A separatist leader said items thought to be the voice and data recorders from the airliner had been found.

“Some items, presumably the black boxes, were found, and they have been delivered to Donetsk and they are under our control,“ Aleksander Borodai, prime minister of the self-styled Donetsk People‘s Republic, told a news conference.

Earlier, driving home its assertion that the Boeing 777 was hit by a Russian SA-11 radar-guided missile, Ukraine‘s Western-backed government said it had “compelling evidence“ the battery was not just brought in from Russia but manned by three Russians who had now taken it back over the border.

The Wall Street Journal reported that U.S. intelligence assessments indicated that Moscow had probably provided rebels with sophisticated anti-aircraft systems in recent days.

Memorial for victims

Observers from Europe‘s OSCE security agency visited part of the crash site for a third day today.
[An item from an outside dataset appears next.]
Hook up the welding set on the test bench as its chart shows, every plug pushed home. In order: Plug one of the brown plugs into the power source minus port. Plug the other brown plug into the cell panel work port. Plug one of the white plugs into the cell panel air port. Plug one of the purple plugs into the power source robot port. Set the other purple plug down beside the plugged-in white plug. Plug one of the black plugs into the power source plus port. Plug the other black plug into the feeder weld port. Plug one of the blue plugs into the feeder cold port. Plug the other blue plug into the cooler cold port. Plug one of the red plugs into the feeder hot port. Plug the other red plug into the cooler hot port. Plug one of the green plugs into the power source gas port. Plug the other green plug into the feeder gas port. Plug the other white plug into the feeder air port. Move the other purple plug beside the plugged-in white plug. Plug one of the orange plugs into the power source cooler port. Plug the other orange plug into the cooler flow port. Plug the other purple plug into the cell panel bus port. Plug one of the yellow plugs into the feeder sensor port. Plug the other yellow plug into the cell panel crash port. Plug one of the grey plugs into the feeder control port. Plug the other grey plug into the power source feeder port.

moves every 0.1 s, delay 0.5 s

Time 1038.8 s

Just before their arrival, emergency workers found parts of three more bodies and put them in black body bags on the side of a road.

At the site where the cockpit fell, in a field of sunflowers near the village of Razsypnoye, residents had made a small memorial shrine of flowers, candles in tiny jars and brightly coloured teddy bears.

Photocopied pictures of children and families killed in the disaster, apparently from news coverage of the victims, had been set out on the grass.

All bodies, including that of a woman who had lain naked under a tarp about 50 metres away, had been removed.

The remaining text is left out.